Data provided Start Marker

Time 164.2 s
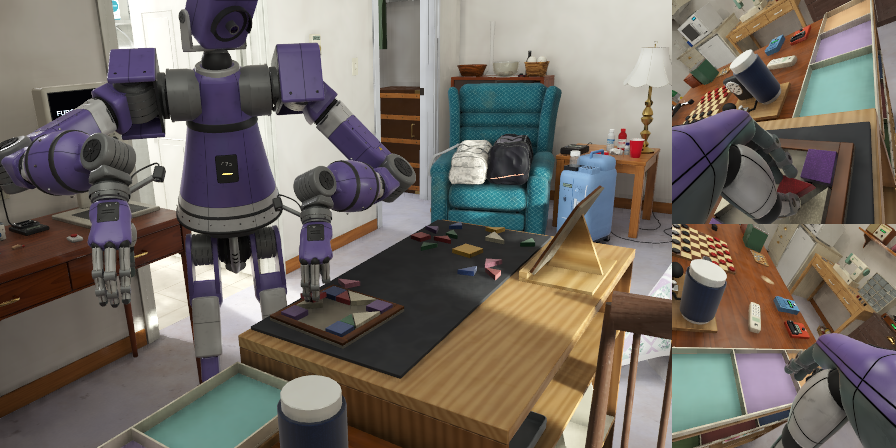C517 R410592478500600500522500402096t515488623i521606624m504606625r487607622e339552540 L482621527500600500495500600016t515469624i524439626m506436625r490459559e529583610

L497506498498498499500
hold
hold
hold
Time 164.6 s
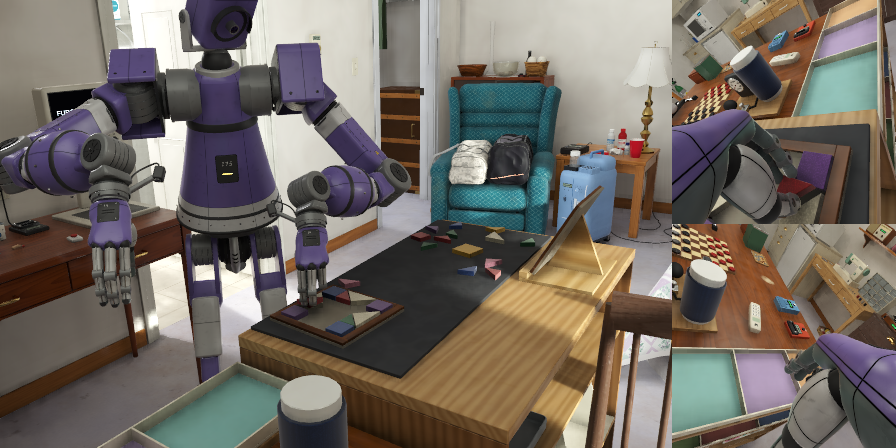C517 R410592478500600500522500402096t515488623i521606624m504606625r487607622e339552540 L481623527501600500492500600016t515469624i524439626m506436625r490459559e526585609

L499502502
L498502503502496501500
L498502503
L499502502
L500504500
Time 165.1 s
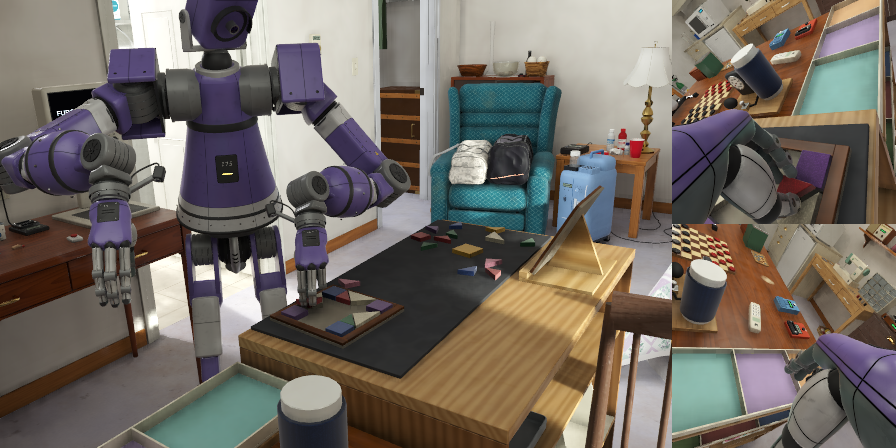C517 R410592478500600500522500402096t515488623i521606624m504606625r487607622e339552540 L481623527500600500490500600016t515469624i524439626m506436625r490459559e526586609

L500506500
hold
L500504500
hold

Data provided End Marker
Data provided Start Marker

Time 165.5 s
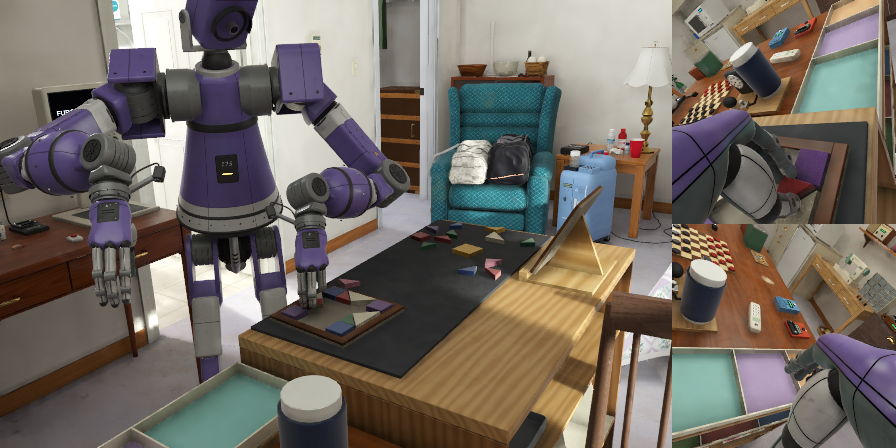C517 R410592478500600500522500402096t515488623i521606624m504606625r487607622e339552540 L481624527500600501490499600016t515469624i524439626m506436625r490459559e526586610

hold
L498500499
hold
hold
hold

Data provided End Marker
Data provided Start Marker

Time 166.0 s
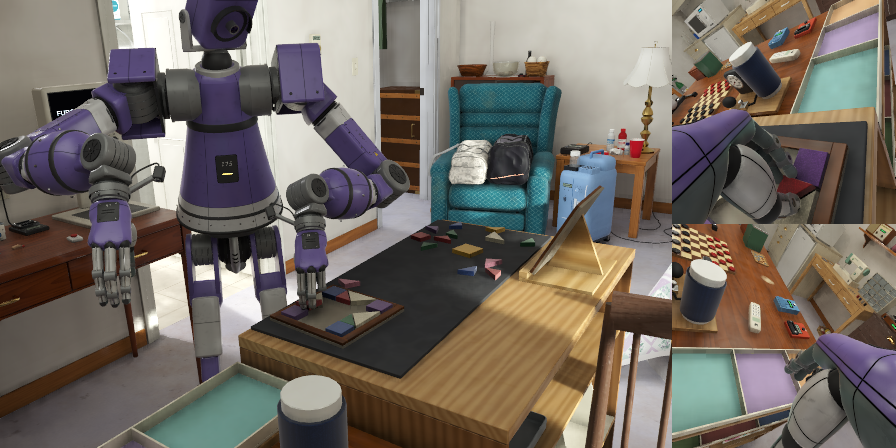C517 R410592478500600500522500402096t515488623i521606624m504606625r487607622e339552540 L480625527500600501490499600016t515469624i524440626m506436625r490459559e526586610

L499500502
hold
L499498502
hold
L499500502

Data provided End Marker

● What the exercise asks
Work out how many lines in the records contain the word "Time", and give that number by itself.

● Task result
5